Arsenal'in yarı final rövanş maçında PSG'ye bir kez daha yenilmesinin ardından Paris'teki basın toplantısında teknik direktör Mikel Arteta gözyaşlarına boğulmak üzereydi. Arteta, Arsenal oyuncularının Şampiyonlar Ligi yolculuklarının bu kadar erken ve istenmeyen bir şekilde sona ermesinden dolayı çok üzgün olduklarını söyledi.
Arsenal, PSG karşısında tamamen ezildi ve Şampiyonlar Ligi'ne veda etmek zorunda kaldı. (Fotoğraf: PSG)
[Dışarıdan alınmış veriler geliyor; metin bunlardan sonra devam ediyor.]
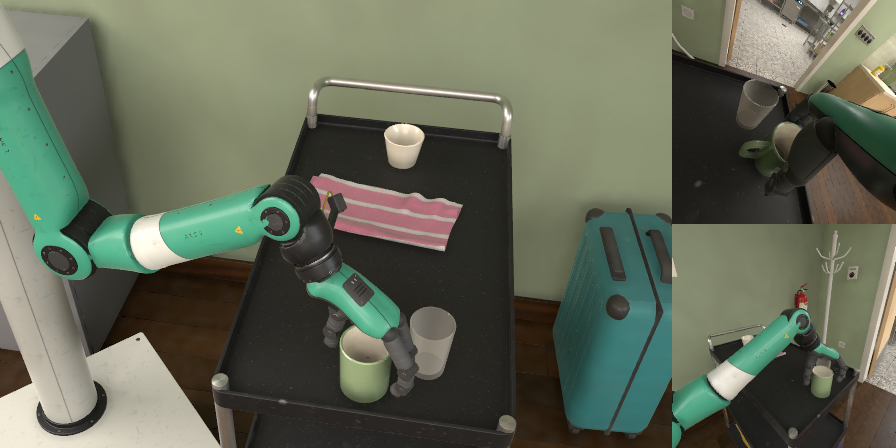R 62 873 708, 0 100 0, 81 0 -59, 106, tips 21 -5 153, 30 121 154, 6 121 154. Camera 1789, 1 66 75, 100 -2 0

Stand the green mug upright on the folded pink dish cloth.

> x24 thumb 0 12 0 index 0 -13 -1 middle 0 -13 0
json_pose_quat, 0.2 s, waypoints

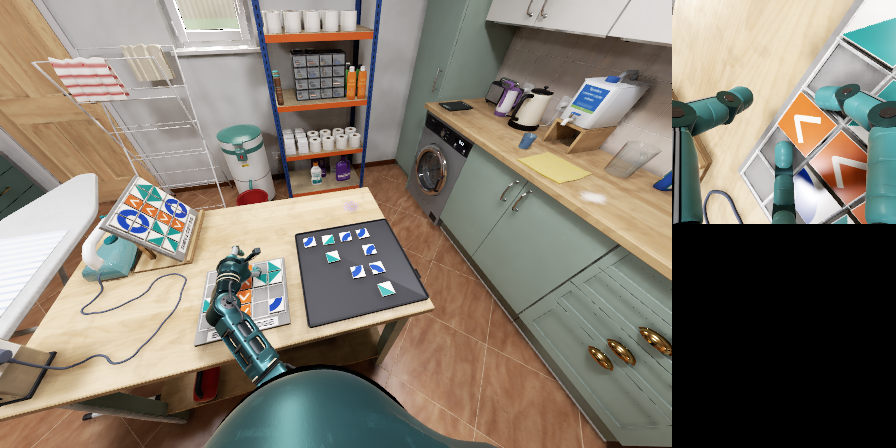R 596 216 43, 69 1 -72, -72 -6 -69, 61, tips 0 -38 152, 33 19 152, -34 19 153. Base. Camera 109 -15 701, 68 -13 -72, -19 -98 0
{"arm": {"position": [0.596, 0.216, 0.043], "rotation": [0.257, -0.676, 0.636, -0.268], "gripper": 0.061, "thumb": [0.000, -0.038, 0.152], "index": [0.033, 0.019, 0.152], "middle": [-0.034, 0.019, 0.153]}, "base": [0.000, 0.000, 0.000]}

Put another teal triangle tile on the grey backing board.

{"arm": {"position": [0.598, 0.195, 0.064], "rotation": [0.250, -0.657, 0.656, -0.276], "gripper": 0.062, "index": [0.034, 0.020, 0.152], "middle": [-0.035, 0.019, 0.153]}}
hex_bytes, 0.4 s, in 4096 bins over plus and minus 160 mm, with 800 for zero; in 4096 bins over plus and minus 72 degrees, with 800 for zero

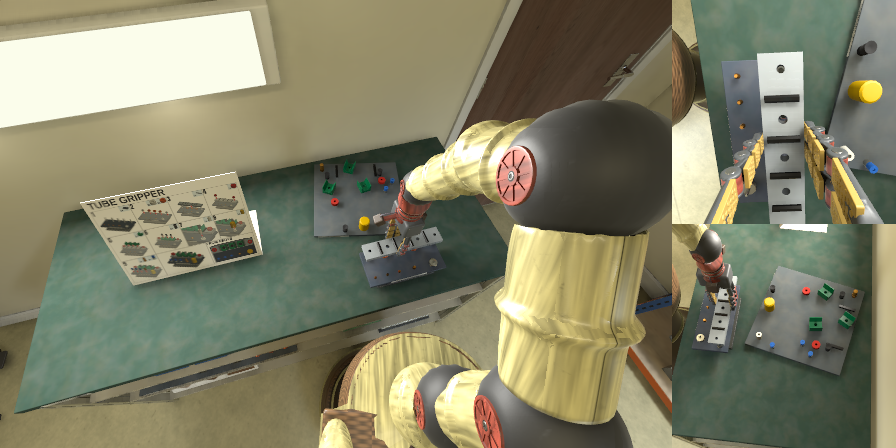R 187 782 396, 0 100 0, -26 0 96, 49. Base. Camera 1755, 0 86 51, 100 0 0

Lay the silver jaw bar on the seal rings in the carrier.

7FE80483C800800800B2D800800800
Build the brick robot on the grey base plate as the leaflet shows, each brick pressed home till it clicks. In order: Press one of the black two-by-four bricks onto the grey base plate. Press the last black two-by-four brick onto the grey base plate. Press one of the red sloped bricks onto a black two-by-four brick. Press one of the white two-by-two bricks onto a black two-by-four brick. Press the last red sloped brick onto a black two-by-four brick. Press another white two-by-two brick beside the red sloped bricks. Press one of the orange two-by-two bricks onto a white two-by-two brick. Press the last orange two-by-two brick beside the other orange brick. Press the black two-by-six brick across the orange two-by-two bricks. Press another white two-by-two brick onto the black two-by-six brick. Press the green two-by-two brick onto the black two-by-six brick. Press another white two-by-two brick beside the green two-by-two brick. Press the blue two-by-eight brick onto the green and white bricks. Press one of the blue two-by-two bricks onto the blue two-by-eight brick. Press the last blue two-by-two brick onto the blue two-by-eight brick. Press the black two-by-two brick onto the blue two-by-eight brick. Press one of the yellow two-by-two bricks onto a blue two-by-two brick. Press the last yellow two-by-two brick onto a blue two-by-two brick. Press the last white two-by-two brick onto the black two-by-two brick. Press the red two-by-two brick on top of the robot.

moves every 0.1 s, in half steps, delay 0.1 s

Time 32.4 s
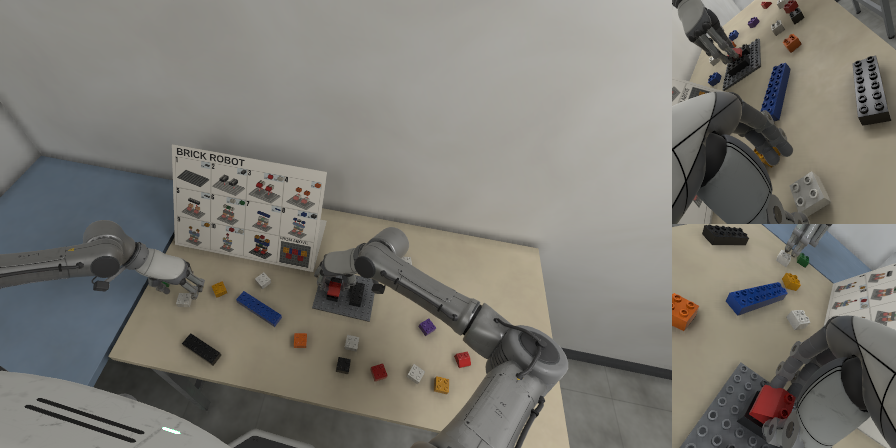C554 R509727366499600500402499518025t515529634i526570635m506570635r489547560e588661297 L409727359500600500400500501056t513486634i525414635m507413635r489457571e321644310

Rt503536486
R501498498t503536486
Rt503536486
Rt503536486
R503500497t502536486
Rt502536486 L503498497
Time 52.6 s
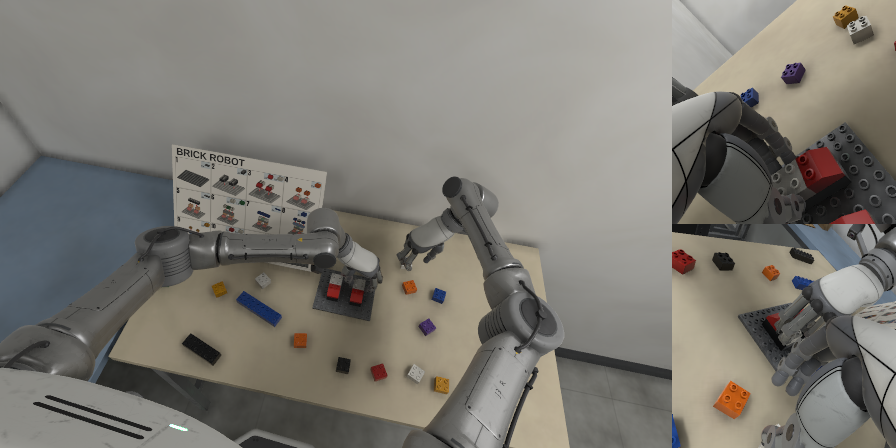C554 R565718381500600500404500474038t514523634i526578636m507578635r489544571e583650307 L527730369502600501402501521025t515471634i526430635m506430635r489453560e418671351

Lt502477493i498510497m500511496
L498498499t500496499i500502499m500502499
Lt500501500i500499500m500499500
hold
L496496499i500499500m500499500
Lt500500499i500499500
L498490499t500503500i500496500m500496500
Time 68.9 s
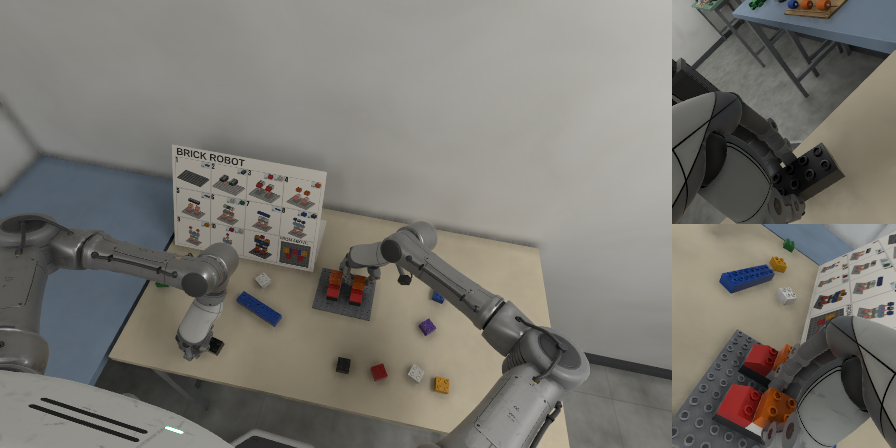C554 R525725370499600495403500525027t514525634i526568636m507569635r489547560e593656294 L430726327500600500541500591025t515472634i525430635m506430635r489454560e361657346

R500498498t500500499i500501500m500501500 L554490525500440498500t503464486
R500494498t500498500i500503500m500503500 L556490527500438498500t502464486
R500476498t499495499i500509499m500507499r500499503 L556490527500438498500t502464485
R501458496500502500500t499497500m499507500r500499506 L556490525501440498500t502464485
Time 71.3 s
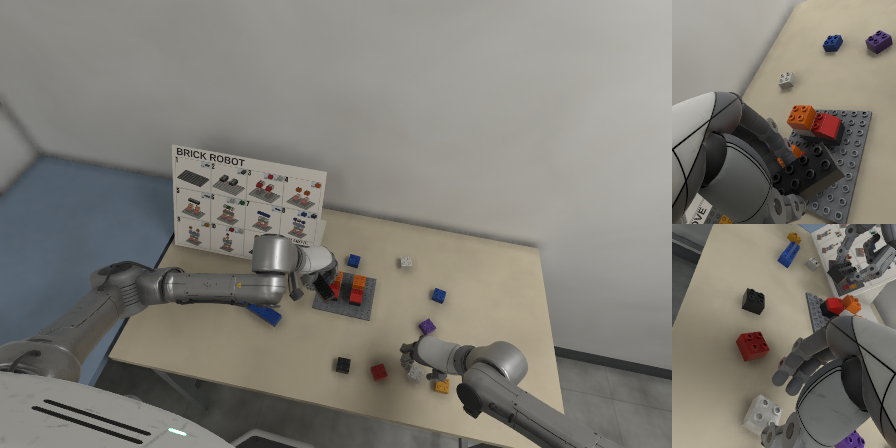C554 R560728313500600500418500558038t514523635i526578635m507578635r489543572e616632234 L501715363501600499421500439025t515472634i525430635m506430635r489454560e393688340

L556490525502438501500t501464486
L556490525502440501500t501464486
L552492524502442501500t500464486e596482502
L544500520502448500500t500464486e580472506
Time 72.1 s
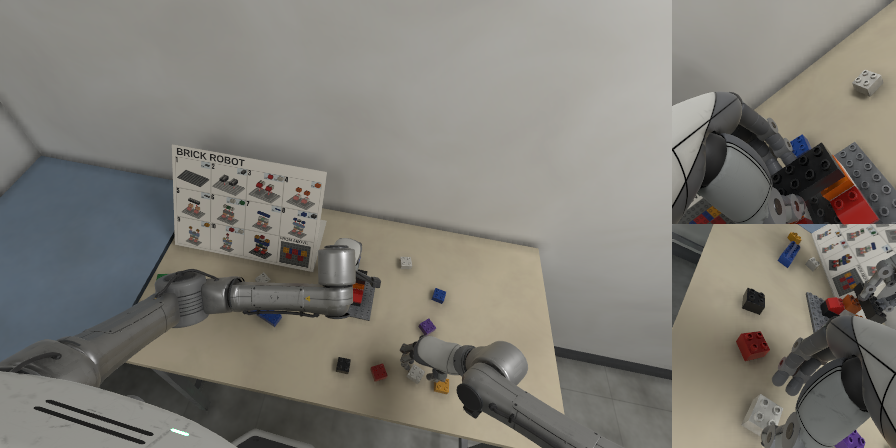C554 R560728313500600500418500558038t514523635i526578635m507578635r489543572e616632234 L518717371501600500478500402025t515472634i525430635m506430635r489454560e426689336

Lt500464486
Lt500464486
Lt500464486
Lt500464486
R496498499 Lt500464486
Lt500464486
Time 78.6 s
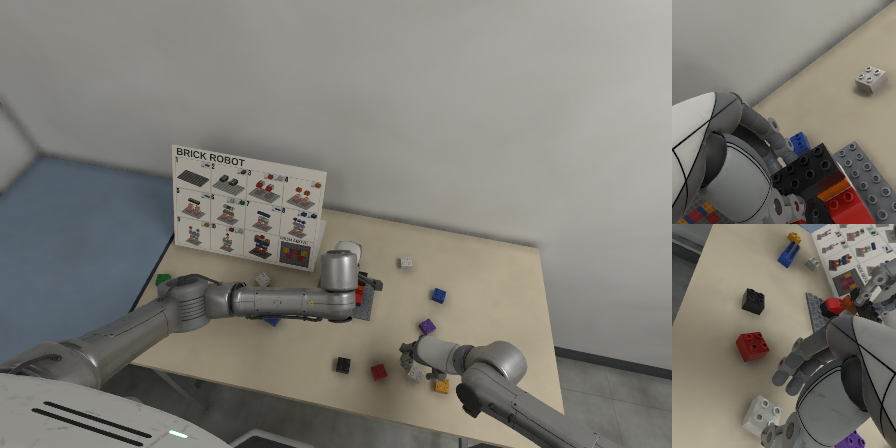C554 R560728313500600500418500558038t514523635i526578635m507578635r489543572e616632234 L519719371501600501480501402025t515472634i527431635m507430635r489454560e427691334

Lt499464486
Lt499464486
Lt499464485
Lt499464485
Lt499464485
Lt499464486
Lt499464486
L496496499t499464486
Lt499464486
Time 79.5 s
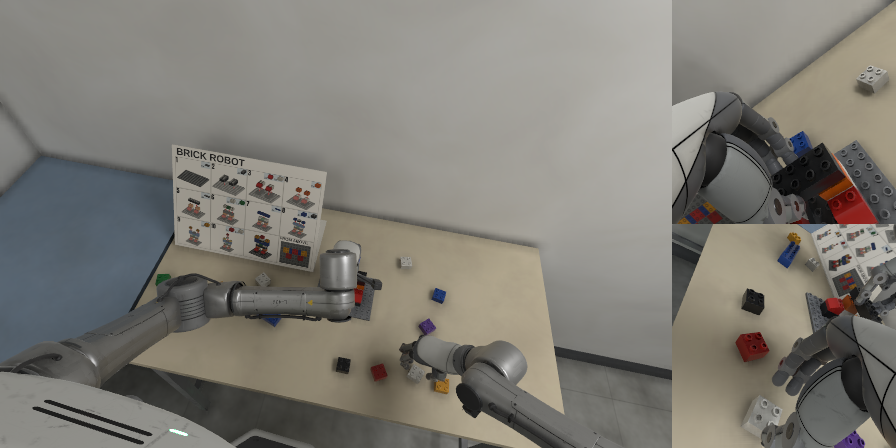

İstatistikler, Arsenal'in Paris'teki ikinci maçta PSG'den daha iyi oynadığını gösteriyor. Daha fazla şut çektiler (11'e karşılık 19), daha fazla topa sahip oldular (%54 ve %46), daha fazla korner kazandılar (6 ve 2), daha yüksek beklenen gol istatistiğine sahiplerdi (1.81'e karşılık 3.14)... ancak en kritik alanda, yani gol atmada yetersiz kaldılar.
Arteta'nın Arsenal'in "Şampiyonlar Ligi'ndeki en güçlü takım" olduğu iddiası taraflı görünüyor. PSG beklendiği kadar iyi oynamamış olabilir, ancak yine de çok iyi bir performans sergiledi. PSG'nin iki maçtaki üç golü de dünya standartlarında vuruşlardı: İlk maçta Ousmane Dembele'nin durdurulamaz alçak şutu, ardından ikinci maçta Fabian Ruiz'in ölümcül vuruşu ve Achraf Hakimi'nin kavisli şutu. PSG'nin ayrıca Arsenal'in imreneceği bir "hazinesi" var: yarı finalin her iki maçında da muhteşem kurtarışlar yapan kaleci Gianluigi Donnarumma.
PSG daha önce grup aşamasında Arsenal'e 0-2 yenilmişti; Arsenal o turda 3. sırada, PSG ise 15. sırada yer almıştı. Grup aşamasında çok zorlanan PSG, Khvicha Kvaratskhelia'yı transfer etmek için 80 milyon euro harcadı ve Dembele'nin yeniden yükselişi ve Desire Doue ile Bradley Barcola gibi yükselen yıldızların parlak performanslarıyla güçlü bir kadro oluşturdu.
Öte yandan, Arsenal, Gabriel Jesus'u kaybetmesine ve Kai Havertz'in sakatlık nedeniyle kadroda yer almamasına rağmen hiçbir şey yapamadı. Arsenal zayıfladı ve giderek güçlenen ve daha hırslı hale gelen PSG ile eşit şartlarda rekabet etmekte zorlandı.